Friday, December 20, 2013

Blogging for Freya: Life's Hard

Hello, my lovely little spiders. This is the latest I've ever been with a weekly blog and it's because I'm a big fat sack of sad. I tried to be a Real Adult and got my hopes and dreams promptly smashed by artist statements, online portfolios, pay stubs, W-2 forms, calculators and words like "references", "application fee", "copay" and "deductible." It was all very harrowing, and I retaliated against the world's cruelty by reading internet comics for 48 hours and trying not to try. Then I made cookies, did art and kicked myself in the balls until I felt better. Or at least until I was able to convince myself I felt better. I think Allie Brosch summed it up really well.

Anyway, that's over. I've been finding it harder and harder to get myself to experiment and actually do art, which makes it harder and harder to write this blog since I have nothing exciting and amazing to report. Part of that is the weather and the season. I work with plants and there aren't a lot of plants around in the winter. A few, yes, but not many. The sunlight is also duller, the days colder and typically cloudier. Exposures take a lot longer, and since it gets dark earlier, I have less time to do them anyway. It's just a bad season for my chosen type of work.

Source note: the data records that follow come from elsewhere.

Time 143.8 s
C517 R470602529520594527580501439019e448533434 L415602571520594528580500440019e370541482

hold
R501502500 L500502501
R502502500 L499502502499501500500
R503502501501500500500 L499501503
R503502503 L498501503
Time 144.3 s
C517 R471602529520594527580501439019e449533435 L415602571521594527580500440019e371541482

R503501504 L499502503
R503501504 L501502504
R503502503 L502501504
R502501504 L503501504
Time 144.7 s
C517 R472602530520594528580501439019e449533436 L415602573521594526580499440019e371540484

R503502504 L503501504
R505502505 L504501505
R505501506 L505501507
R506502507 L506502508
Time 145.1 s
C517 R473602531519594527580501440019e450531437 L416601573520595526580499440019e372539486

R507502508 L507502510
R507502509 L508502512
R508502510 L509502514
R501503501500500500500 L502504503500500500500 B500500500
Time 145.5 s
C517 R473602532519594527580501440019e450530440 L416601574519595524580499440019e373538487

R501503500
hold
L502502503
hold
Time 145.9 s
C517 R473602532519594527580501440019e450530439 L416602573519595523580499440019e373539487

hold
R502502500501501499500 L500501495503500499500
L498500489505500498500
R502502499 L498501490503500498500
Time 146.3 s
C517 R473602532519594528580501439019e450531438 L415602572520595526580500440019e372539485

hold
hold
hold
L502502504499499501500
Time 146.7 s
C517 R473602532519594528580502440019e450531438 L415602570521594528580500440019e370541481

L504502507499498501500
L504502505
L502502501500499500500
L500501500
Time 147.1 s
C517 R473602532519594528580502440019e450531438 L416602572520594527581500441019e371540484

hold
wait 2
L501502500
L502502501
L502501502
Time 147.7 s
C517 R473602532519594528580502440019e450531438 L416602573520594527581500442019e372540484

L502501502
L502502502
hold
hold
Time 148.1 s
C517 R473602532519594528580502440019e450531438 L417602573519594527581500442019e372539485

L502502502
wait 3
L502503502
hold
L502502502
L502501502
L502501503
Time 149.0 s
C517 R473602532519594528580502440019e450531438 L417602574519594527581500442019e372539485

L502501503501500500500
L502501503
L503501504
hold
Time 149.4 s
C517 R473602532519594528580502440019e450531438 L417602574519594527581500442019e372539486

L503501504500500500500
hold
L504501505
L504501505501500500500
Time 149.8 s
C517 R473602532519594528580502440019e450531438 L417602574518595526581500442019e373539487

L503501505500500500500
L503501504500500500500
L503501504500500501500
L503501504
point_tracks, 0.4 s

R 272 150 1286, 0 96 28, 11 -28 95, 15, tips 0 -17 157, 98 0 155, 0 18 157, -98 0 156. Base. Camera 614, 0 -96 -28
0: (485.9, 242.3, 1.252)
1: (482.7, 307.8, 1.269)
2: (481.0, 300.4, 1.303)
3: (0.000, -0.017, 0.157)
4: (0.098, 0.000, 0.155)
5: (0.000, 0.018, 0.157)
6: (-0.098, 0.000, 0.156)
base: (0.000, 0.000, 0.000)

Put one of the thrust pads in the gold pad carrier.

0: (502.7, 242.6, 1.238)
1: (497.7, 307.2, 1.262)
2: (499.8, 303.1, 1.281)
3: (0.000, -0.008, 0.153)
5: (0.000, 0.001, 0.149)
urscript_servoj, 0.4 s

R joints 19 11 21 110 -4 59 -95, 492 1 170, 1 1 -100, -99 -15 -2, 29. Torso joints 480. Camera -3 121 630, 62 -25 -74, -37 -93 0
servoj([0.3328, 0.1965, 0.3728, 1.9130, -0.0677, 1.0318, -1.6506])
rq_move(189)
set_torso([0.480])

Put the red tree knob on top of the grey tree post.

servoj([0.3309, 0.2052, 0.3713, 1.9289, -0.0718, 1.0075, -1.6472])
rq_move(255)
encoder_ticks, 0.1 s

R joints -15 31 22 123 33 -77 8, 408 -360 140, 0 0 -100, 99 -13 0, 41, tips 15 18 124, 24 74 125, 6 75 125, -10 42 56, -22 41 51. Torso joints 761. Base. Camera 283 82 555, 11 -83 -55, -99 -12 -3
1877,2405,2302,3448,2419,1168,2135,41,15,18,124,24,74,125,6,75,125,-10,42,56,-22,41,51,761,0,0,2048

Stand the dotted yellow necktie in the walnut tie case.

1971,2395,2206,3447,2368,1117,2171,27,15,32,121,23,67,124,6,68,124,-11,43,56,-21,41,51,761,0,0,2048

Now, all that said, I have been doing some experiments. Slowly, painfully, but they're happening. For my Birthday (woo?) I was given two packs of very cool lumen paper. Harman Direct Positive paper and some Ilford Warmtone RC.  I'd been wanting to try another warm-tone paper for a while. They tend to have really cool effects when fixed, as opposed to neutral-tone papers that generally have very disappointing effects when fixed.

I may also save some of the Ilford Warmtone and try chromoskedasic sabatier once I get back into the university darkroom in January. This is a really fun process that makes for some awesome chemigrams, or can be combined wit regular contact printing! I discovered that process in a workshop with Angela Wells, from ECU, back at SPESE '13. It was very fun, but it DOES need a darkroom and certainly isn't as home-friendly as my favored processes are. Still, pretty cool stuff!

Tonight, I wanted to talk about the Harman Direct Positive paper. It's pink, y'all. Totally pink. Bright, Barbie-and-Bubblegum pink. Straight out of the box, it's instantly pink. I have no idea if, like color photo paper, it turns instantly upon exposure to light, or if it's actually supposed to be pink and that goes away when you develop it? No idea! It's pink. It's also really sloooow. We are talking 2-3 day exposures for a lumen print. That's insane. Seriously insane. I left a sheet out for two cloudy days and saw no change at all. It took a third full day of bright sun to change the paper. Today I left another sheet out and after five hours of bright, sunny weather, no change. It's the slowest lumen paper I've ever heard of at all. I contacted another experienced lumen printer about it and he agreed. He went so far as to say he didn't consider the paper useful for lumens at all. I'm not sure I agree yet. I hope I don't, since that was expensive paper and now that it's exposed to light, lumens are all it's good for....unless I try chromoskedasic sabatier on it? HUH. Might do.

When the Direct Positive paper finally does start changing, it isn't that dramatic. The bubblegum-pink shades into Barney-purple and finally into a dull blue. Moisture seems to cause it to bleach back to white, which may be interesting when spring rolls around and there are fresh plants to use again. I'll probably put further Direct Positive experiments on hold until spring, honestly. See what it does with better light, heat and subject matters.

That's all for now folks! Hopefully I can get moving on all the many things I have to do before January 15th and make some of my dreams come true. Oh, crippling fear of change, you're so crippling.